FIG. 10 is a diagram showing the results computed by this processing of Step VIII.

The matrix A(x,y) with information of the minute area as shown at the center in FIG. 10 is a result computed when I=1. In the matrix at the center in FIG. 10, identifiers ◯ 12 are inputted to four segments adjacent to the identifier ▪ 11 already arranged at the coordinate (5,5). The identifier ◯ 12 represents a segment to be connected to the segment with the identifier ▪ 11 inputted therein. This means that the arrangement of the structure can be extended in four directions. Since the repeat number of Loop 4 is four times, each direction can be selected at each time. Around the matrix at the center in FIG. 10, four results with each identifier ▪ 11 newly added are shown that the matrix with information of the four minute areas is computed by the processing of Step VIII. Then, these results are stored into the storage matrix B(1-4,x,y), then returning to Loop 3 with J1=4 and repeating the computation in like manner, then returning to Loop 1 again and repeating the computation.

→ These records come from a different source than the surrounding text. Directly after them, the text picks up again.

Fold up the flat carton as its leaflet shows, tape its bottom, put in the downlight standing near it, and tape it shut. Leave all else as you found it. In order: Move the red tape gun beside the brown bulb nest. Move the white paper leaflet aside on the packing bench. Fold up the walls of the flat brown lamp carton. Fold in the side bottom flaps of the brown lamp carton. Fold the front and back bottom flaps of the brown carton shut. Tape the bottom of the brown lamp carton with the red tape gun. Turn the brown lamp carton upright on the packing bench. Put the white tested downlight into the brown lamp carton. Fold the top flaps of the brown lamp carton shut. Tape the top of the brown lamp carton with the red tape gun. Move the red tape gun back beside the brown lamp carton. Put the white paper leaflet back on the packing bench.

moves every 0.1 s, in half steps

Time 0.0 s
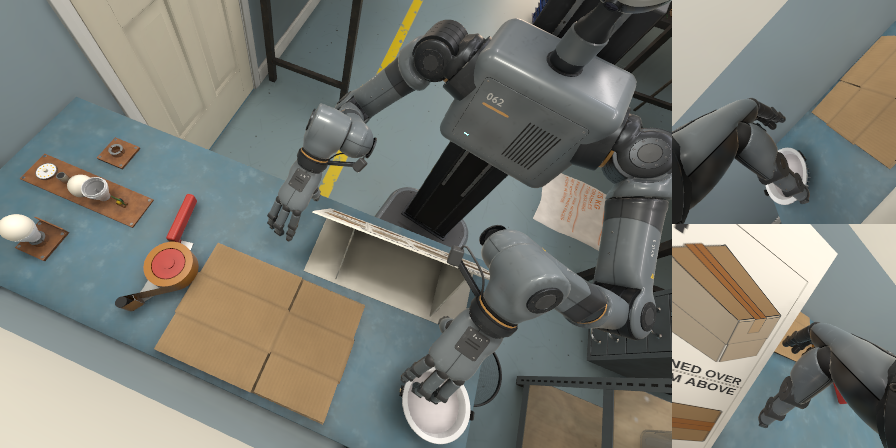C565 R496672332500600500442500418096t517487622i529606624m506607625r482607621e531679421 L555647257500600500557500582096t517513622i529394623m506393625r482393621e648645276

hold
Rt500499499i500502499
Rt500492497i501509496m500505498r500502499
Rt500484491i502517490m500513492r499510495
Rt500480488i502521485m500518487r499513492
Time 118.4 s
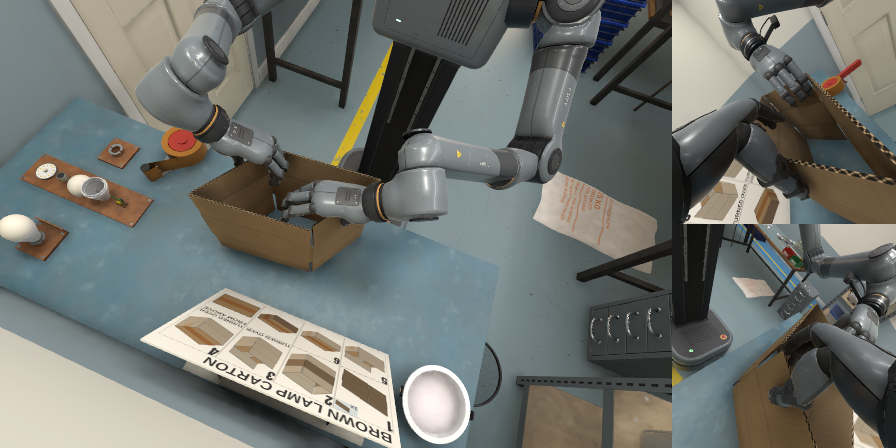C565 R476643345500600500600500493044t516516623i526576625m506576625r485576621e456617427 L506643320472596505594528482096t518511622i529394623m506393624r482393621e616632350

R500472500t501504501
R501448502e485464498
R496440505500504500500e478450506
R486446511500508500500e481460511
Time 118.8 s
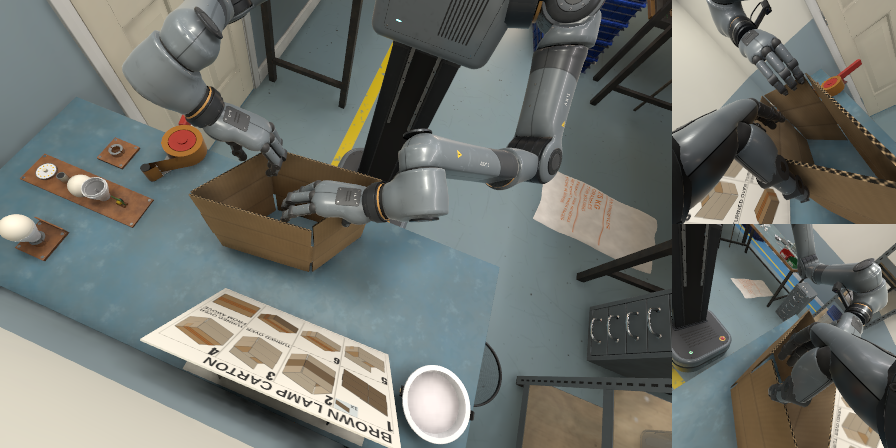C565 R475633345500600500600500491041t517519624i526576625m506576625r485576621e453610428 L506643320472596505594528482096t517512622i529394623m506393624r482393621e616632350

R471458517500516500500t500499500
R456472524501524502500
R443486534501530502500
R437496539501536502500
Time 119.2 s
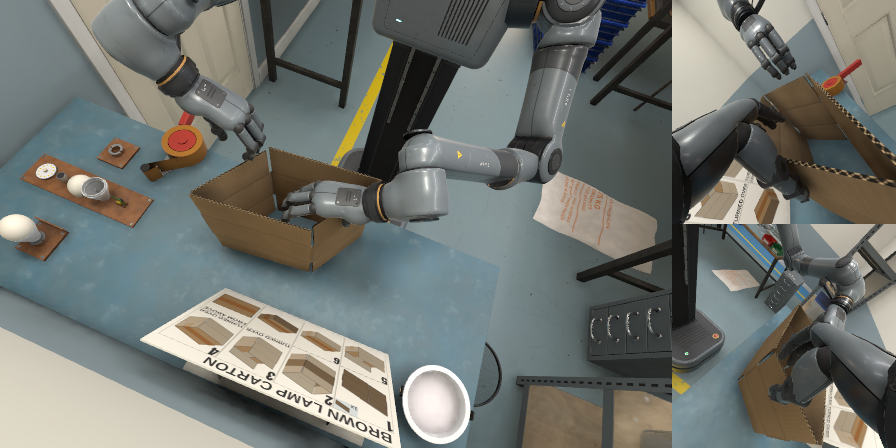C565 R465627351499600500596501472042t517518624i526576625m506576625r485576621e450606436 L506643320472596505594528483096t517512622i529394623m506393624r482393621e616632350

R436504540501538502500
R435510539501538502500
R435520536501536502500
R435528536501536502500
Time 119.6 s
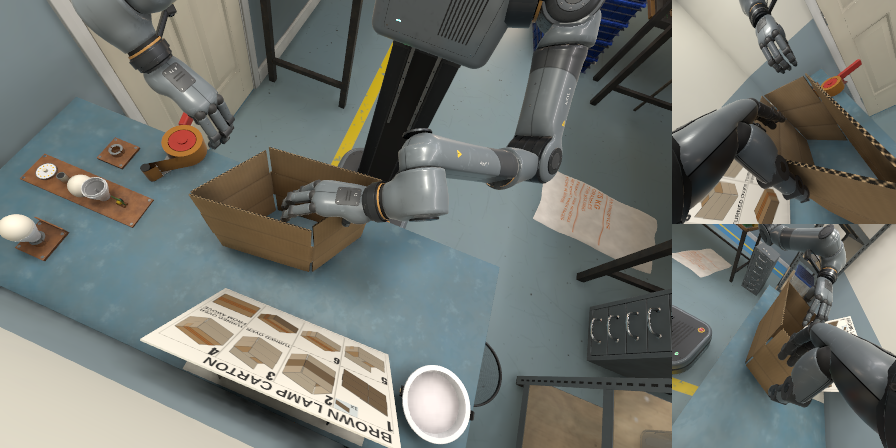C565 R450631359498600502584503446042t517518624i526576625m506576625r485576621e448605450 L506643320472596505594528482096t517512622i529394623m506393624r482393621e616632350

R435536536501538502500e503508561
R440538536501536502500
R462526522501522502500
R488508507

Meanwhile, the results as shown in FIG. 10 are obtained based on the setting of the attributes of element, the dimensions of the limited size and the dimensions of the minute area in this embodiment as shown in FIG. 5. Thus, they may be different depending on the setting of these information and the arrangement condition of the structure computed by the computation of each step.

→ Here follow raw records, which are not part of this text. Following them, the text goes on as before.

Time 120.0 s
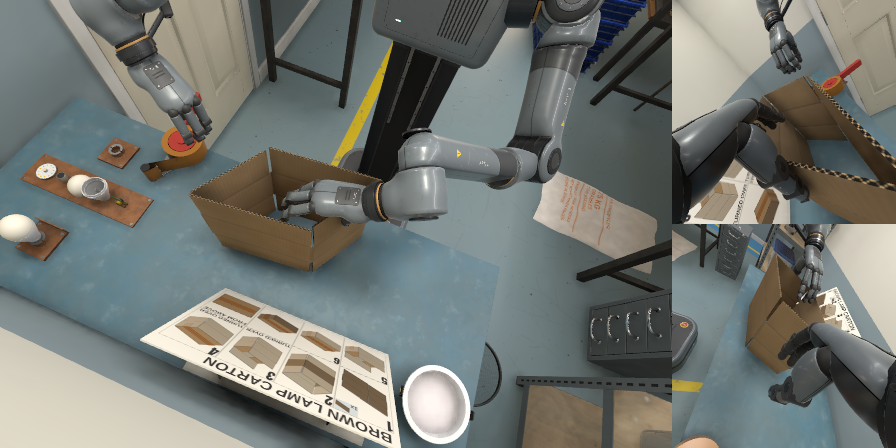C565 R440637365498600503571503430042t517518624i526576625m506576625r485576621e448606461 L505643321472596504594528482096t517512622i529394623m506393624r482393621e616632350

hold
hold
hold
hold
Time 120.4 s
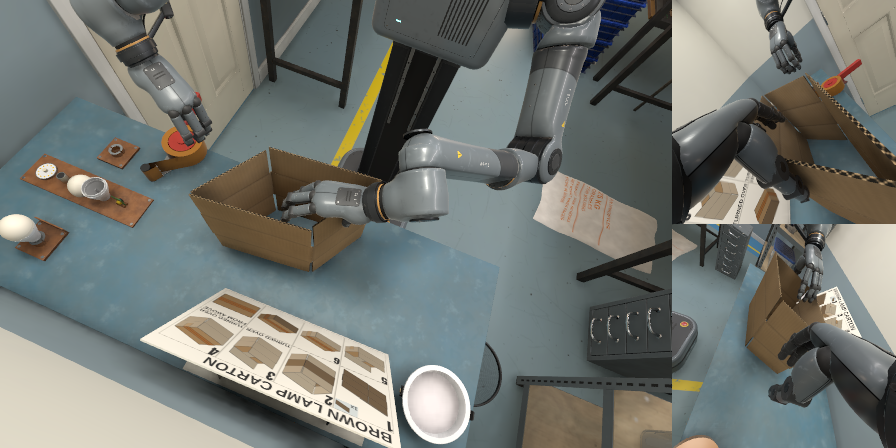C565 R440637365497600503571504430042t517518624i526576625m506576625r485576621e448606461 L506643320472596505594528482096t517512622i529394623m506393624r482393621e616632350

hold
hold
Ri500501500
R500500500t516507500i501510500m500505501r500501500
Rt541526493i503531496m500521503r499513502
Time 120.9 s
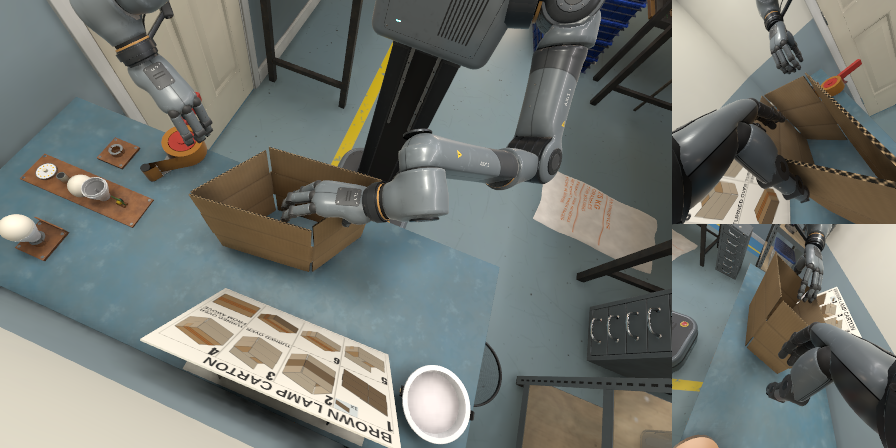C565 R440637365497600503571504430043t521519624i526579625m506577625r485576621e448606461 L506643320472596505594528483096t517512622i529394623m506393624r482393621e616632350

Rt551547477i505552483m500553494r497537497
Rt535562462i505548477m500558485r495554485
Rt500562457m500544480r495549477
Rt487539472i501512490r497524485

Alternatively, a random function may be used for the selection of a direction to extend the structure arrangement with the segment connected continuously.

Next, an example of transition state of the structure arrangement computed based on the computation algorithm as shown in FIG. 6 will be further explained.

FIG. 11 shows that example. Step 1 in FIG. 11 is the result of when I=1 in the above explanation, and Step 2 is the result of when I=2, where the structure arrangement is extended to the +y direction. As shown, identifier X 13 in addition to the identifier ▪ 11 and the identifier ◯ 12 is inputted to the matrix A(x,y) with information of the minute area. The reason why the identifier ◯ 12 is present only at three segments is that the arrangement cannot be extended to the direction to overlap with the identifier ▪ 11 one step before. The identifier X 13 means a segment that the structure cannot be arranged. It can be inputted as well as the identifier ◯ 12 when updating the matrix A(x,y) with information of the minute area in Step VIII or later of Loop 4 in the computation algorithm as shown in FIG. 6, by using the matrixes BW(K,1) and BS(K,1) with the attribute information of element.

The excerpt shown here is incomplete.